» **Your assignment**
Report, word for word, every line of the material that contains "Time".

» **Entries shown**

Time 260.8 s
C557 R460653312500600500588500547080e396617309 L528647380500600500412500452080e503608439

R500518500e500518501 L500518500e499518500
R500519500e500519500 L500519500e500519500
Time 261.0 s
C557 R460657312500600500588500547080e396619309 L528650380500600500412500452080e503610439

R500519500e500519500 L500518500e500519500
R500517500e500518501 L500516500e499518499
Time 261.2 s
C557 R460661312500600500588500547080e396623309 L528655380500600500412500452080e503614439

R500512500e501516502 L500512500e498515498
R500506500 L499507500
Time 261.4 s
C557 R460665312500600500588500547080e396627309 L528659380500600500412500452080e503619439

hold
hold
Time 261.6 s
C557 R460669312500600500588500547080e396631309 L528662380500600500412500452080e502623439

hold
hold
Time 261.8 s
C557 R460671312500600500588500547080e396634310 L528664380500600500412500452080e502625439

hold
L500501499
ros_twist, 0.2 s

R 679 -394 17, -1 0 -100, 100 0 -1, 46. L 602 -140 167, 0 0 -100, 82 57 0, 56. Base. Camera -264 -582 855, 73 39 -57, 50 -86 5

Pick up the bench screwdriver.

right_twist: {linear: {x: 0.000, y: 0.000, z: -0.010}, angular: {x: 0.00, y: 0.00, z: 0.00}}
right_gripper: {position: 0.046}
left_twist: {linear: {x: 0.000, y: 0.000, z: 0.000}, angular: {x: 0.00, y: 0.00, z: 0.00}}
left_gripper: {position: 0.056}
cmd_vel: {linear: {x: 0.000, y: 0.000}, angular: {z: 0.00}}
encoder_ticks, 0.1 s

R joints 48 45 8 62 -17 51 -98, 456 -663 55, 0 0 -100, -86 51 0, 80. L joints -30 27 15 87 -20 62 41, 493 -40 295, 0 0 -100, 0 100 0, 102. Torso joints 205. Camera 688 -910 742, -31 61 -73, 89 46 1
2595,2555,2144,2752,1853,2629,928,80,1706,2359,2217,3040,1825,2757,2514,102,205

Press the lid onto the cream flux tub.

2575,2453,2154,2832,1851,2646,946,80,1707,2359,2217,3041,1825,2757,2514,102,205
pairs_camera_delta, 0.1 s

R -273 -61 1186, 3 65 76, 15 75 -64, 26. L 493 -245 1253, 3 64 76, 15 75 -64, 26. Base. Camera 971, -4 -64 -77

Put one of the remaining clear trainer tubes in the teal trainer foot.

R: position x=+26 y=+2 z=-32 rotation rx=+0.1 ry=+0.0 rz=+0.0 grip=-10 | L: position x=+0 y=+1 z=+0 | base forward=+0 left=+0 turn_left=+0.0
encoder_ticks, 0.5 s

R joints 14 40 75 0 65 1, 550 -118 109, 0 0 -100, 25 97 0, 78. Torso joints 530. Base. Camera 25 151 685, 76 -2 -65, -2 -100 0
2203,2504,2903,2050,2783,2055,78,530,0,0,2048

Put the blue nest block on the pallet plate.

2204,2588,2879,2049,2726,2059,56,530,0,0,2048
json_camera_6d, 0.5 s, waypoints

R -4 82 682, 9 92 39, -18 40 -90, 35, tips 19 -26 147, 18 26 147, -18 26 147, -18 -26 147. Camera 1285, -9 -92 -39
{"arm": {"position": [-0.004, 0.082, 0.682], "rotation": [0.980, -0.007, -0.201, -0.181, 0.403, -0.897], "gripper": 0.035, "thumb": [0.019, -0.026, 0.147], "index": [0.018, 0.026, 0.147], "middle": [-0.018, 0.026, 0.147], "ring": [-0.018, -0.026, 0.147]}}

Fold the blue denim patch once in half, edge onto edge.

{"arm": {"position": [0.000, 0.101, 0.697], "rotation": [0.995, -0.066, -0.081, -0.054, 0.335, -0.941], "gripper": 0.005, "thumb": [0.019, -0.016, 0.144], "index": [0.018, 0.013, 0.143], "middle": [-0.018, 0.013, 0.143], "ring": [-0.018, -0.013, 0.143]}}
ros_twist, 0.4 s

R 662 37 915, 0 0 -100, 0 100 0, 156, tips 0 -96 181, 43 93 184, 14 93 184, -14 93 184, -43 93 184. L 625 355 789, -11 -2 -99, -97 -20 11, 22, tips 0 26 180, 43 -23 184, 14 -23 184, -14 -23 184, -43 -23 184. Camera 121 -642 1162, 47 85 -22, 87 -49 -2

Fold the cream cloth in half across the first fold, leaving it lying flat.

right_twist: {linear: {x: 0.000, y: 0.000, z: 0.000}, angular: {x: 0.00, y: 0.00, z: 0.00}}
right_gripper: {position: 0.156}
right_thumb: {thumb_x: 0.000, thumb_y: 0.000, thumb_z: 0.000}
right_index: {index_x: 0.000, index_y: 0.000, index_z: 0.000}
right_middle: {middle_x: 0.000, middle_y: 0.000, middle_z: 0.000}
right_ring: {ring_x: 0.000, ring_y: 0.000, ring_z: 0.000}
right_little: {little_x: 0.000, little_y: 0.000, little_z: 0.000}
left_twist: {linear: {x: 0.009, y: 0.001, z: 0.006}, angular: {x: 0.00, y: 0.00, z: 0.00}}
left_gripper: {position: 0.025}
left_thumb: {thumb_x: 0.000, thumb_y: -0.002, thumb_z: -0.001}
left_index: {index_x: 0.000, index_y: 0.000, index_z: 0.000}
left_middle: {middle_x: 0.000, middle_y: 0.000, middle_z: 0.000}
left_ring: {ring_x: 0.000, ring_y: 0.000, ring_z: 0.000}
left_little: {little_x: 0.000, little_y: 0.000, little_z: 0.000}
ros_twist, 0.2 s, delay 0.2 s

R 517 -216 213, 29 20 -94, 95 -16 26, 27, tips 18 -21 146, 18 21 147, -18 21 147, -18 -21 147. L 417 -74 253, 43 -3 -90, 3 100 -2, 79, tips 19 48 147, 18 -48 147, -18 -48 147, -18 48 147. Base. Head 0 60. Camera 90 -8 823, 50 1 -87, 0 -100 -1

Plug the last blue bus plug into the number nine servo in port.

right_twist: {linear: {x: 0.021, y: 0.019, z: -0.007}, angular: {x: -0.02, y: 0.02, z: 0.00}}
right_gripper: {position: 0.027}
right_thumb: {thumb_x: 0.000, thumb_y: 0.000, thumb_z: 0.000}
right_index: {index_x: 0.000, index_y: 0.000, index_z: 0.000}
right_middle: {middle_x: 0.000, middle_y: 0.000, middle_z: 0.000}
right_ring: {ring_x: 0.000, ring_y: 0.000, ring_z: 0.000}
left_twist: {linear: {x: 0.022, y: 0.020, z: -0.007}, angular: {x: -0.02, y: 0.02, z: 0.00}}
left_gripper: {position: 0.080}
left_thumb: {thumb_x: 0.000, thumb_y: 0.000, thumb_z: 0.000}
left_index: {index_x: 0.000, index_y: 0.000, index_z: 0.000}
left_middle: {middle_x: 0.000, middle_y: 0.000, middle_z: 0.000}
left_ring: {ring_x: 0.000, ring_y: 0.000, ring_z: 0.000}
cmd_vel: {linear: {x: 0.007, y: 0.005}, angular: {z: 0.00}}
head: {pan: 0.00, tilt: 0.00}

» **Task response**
Time 260.8 s
Time 261.0 s
Time 261.2 s
Time 261.4 s
Time 261.6 s
Time 261.8 s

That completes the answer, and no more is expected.